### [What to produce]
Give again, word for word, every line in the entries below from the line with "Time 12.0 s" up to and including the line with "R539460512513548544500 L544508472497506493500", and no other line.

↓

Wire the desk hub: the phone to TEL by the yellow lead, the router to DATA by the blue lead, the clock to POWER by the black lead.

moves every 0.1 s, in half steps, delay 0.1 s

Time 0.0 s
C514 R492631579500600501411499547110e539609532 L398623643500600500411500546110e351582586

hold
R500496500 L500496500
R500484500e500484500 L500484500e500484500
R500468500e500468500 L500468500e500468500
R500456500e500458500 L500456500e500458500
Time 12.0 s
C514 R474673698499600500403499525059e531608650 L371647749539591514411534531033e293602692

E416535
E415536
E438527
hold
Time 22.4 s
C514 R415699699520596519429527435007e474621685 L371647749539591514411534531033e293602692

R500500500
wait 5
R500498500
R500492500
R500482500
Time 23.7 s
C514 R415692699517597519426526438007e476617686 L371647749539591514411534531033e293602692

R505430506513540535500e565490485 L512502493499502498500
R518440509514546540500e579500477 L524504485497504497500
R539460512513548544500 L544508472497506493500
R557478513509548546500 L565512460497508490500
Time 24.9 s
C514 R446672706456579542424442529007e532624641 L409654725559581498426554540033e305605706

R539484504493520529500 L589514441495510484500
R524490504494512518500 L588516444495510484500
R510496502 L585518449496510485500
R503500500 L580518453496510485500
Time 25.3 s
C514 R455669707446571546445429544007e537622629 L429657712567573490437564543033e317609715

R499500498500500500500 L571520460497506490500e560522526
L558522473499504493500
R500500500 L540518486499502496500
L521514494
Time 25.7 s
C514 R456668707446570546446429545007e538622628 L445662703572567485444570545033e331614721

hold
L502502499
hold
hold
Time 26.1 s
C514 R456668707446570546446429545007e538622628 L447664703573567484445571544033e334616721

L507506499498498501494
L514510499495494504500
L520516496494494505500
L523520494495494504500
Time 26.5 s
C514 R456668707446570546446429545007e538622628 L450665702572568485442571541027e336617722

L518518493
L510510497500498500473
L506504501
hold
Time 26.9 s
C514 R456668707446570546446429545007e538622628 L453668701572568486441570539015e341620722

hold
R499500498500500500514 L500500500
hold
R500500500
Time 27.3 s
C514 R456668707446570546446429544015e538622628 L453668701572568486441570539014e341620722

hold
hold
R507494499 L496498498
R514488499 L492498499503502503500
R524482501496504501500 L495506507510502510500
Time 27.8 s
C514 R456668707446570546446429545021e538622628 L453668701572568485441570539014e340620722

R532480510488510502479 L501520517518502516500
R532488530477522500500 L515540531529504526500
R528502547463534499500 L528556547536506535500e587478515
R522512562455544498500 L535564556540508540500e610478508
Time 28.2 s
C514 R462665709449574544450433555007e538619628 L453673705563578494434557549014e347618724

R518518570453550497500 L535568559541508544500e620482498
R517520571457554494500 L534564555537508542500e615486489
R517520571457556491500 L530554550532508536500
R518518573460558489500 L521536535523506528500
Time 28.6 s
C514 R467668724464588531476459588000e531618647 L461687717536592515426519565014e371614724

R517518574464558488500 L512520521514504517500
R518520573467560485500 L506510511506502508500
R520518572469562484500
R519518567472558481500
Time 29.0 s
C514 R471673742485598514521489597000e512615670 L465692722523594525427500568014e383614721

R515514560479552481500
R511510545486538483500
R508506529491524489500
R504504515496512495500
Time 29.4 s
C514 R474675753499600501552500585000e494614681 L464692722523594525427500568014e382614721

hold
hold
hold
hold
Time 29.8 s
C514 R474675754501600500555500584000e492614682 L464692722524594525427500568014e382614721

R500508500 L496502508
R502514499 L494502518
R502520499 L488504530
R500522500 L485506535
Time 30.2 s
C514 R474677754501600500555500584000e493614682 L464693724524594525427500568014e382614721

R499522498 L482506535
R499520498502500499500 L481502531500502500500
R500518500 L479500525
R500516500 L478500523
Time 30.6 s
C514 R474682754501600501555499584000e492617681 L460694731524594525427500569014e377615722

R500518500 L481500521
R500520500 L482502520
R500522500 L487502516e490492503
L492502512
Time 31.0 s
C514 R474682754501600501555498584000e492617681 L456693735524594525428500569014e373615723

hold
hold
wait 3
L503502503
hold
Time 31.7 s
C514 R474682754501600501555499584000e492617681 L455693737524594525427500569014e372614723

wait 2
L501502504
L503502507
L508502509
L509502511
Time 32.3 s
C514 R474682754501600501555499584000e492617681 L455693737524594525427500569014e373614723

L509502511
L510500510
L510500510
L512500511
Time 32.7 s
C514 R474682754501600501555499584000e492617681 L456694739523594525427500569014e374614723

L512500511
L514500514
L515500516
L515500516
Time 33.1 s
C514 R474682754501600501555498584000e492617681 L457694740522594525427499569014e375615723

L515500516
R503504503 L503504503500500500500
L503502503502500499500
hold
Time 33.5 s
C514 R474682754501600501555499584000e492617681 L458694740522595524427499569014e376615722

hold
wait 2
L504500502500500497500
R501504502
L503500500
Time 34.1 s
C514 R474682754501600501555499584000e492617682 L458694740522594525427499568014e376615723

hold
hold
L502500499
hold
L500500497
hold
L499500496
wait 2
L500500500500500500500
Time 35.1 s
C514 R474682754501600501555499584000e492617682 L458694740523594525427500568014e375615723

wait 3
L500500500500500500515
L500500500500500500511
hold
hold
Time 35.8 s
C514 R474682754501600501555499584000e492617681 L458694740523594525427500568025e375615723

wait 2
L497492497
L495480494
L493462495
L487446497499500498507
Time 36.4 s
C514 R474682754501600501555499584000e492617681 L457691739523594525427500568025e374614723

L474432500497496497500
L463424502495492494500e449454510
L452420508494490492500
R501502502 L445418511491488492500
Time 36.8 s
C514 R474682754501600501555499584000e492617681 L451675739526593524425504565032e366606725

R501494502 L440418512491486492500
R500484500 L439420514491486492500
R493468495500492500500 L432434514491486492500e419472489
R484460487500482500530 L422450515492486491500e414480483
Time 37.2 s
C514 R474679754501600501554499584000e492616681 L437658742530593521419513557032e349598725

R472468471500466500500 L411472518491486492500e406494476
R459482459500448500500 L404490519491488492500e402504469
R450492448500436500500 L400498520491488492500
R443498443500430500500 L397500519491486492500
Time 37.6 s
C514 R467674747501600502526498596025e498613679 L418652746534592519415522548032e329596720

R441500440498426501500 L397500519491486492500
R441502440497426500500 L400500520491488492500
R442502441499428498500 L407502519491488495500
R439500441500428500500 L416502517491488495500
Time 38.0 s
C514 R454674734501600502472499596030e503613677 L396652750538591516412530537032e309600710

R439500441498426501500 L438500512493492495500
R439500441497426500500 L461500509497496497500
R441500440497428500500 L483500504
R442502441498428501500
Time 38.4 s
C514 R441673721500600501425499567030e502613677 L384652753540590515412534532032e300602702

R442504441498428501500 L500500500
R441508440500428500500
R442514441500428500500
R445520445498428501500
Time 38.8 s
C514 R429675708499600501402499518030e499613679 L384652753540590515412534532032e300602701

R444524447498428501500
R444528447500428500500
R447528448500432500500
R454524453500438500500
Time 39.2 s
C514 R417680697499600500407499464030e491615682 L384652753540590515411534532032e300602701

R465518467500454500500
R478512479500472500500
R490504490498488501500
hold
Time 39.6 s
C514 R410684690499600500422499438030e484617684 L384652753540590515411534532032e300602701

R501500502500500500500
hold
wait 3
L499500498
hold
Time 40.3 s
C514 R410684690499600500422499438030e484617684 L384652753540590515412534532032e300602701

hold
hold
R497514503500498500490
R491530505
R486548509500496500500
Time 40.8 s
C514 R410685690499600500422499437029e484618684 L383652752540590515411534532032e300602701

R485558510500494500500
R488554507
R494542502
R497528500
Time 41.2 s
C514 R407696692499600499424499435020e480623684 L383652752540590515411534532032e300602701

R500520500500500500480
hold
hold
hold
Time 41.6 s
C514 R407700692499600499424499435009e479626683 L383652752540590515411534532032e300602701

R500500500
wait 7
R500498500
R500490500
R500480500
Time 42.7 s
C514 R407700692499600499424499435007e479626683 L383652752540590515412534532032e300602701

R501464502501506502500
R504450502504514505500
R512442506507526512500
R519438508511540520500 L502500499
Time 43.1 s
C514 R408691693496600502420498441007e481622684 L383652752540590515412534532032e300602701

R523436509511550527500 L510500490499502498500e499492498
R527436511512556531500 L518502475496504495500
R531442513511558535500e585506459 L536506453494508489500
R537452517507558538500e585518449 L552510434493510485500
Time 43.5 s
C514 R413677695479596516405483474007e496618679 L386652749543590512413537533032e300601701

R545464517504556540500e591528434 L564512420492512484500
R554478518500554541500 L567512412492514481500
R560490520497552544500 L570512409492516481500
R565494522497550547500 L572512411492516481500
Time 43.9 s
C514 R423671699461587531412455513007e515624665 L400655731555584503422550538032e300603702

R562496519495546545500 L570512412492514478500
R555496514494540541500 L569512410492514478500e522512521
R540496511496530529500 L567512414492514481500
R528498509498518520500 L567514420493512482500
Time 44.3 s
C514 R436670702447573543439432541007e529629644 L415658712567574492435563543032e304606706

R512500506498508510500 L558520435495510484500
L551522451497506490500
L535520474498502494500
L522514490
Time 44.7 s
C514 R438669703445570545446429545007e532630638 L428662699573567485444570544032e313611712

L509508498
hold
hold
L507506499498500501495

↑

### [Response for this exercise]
Time 12.0 s
C514 R474673698499600500403499525059e531608650 L371647749539591514411534531033e293602692

E416535
E415536
E438527
hold
Time 22.4 s
C514 R415699699520596519429527435007e474621685 L371647749539591514411534531033e293602692

R500500500
wait 5
R500498500
R500492500
R500482500
Time 23.7 s
C514 R415692699517597519426526438007e476617686 L371647749539591514411534531033e293602692

R505430506513540535500e565490485 L512502493499502498500
R518440509514546540500e579500477 L524504485497504497500
R539460512513548544500 L544508472497506493500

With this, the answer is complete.